«и сколько их рядом с устами!
Так одаряешь меня за мое плодородье, такую
Честь воздаешь — за то, что ранения острого плуга
И бороны я терплю, что круглый год я в работе.
И что скотине листву, плоды же — нежнейшую пищу —
Роду людскому даю, а вам приношу» — фимиамы?
Если, погибели я заслужила, то чем заслужили Воды ее или брат?» (Нептун) «Ему врученные роком,
Что ж убывают моря и от неба все дальше отходят?
Если жалостью ты ни ко мне, ни к брату не тронут,
К небу хоть милостив будь своему: взгляни ты на оба
Полюса — оба в дыму. А если огонь повредит их,
Рухнут и ваши дома. Атлант и тот в затрудненье,
Еле уже на плечах наклоненных держит он небо,
Если погибнут моря, и земля, и неба палаты,
В древний мы Хаос опять замешаемся. То, что осталось,
Вырви, молю, из огня, позаботься о благе вселенной!»
Так сказала Земля; но уже выносить она жара
Дольше не в силах была, ни больше сказать, и втянула
Голову снова в себя, в глубины, ближайшие к манам.
А всемогущий отец, призвав во свидетели вышних
И самого, кто вручил колесницу, — что, если не будет
Помощи, все пропадет, — смущен, на вершину Олимпа
Всходит, откуда на ширь земную он тучи наводит,
И подвигает грома, и стремительно молнии мечет.
Но не имел он тогда облаков, чтоб на Землю навесть их,
Он не имел и дождей, которые пролил бы с неба.
Иначе говоря, когда огромный метеорит сверкал в воздухе и некоторое время после этого, жар был столь силен, что не позволял сформироваться облакам и выпасть дождю; облака могли сконденсироваться только с приходом холода.
Он возгремел, и перун, от правого пущенный уха,
Кинул в возницу, и вмиг у него колесницу и душу
Отнял зараз, укротив неистовым пламенем пламя.
В ужасе кони, прыжком в обратную сторону прянув,
Сбросили с шеи ярмо и вожжей раскидали обрывки.
Здесь лежат удила, а здесь, оторвавшись от дышла,
Ось, а в другой стороне — колес разбившихся спицы;
Разметены широко колесницы раздробленной части.
А Фаэтон, чьи огонь похищает златистые кудри,
В бездну стремится и, путь по воздуху длинный свершая,
Мчится, подобно тому, как звезда из прозрачного неба
Падает или, верней, упадающей может казаться.
На обороте Земли, от отчизны далеко, великий
Принял его Эридан и дымящийся лик омывает.
Руки наяд-гесперид огнем триязычным сожженный
Прах в могилу кладут и камень стихом означают:
«Здесь погребен Фаэтон, колесницы отцовской возница;
Пусть ее не сдержал, но, дерзнув на великое, пал он».
И отвернулся отец» (Феб) «несчастный, горько рыдая;
Светлое скрыл он лицо; и, ежели верить рассказу,
День, говорят, без солнца прошел: пожары — вселенной
Свет доставляли; была и от бедствия некая польза.
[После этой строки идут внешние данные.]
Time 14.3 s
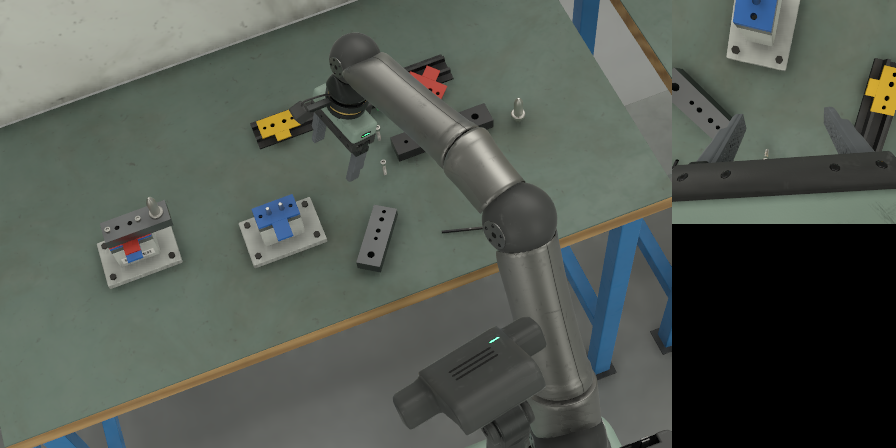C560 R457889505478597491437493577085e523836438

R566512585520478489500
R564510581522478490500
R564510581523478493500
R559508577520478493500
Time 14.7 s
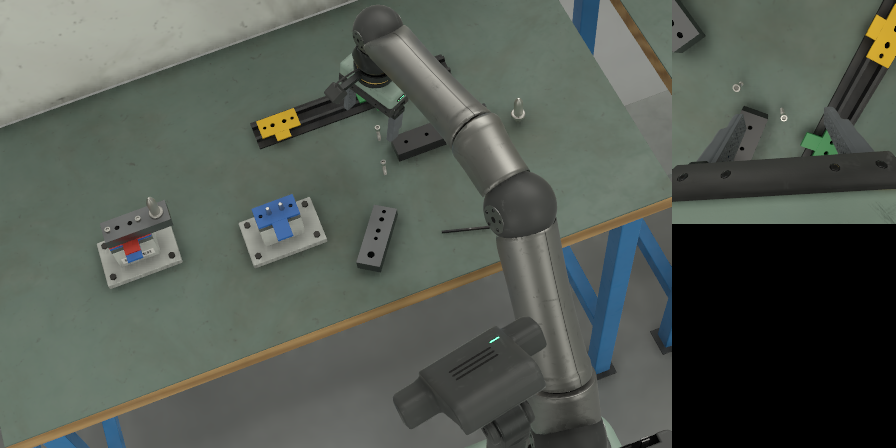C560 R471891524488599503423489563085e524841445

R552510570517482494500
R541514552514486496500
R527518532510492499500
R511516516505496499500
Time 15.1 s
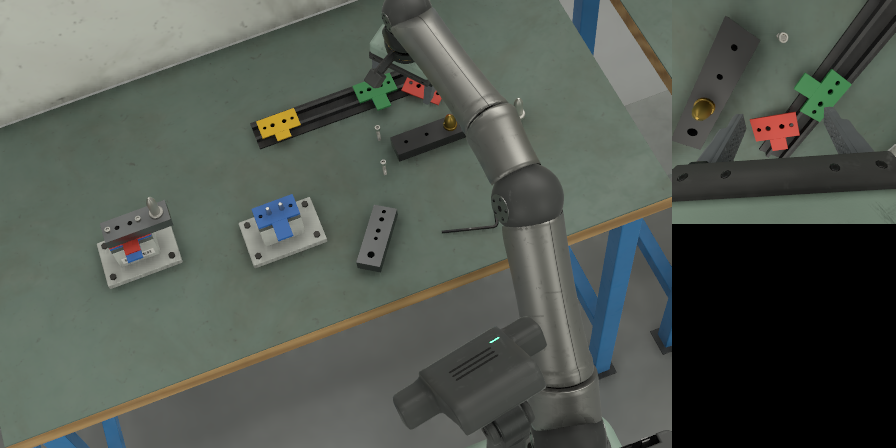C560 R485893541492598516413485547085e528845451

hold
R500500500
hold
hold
Поскольку время нельзя было отмечать по восходу Солнца, «день тьмы» мог продолжаться долго, даже целые годы.
Далее следует описание Овидием скорби Климены, дочерей Солнца и наяд по поводу смерти Фаэтона. Кикн, царь Лигурии, оплакивает Фаэтона до тех пор, пока не превращается в лебедя — это напоминает одну из легенд Центральной Америки, которую я приведу позже и в которой утверждается, что в день бедствия все люди превратились в гусят или гусей — возможно, это искаженное воспоминание о людях, которым пришлось искать убежище от огня в водах морей.
Теперь поэт описывает время тьмы, которое, как мы видели, должно последовать за всемирным пожаром, когда конденсированный пар окутал мир огромным покровом облаков.
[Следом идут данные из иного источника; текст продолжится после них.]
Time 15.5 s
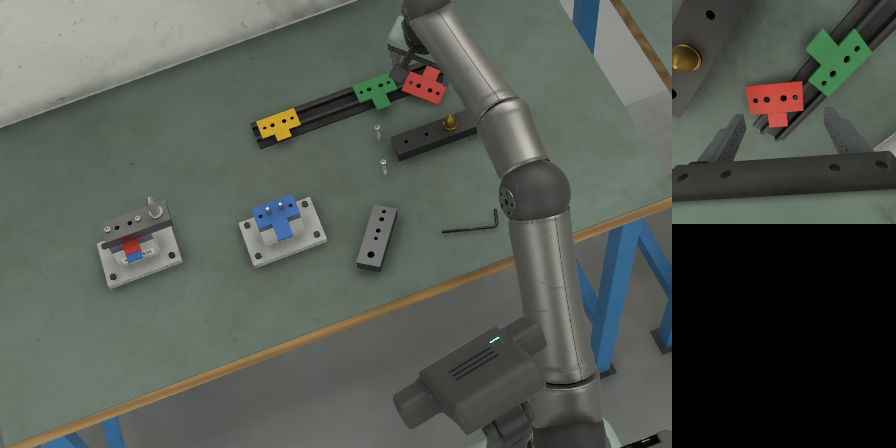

Солнце отказывается снова отправиться в свое ежедневное путешествие, то же самое мы увидим в американских легендах: Солнце отказывается стронуться с места, пока его не убедят или уговорят снова приняться за дело.
Овидий продолжает:
Все божества и его умоляют, прося, чтобы тени
Не наводил он на мир».
Наконец им удается уговорить разъяренного и понесшего тяжелую утрату отца вернуться к своей работе.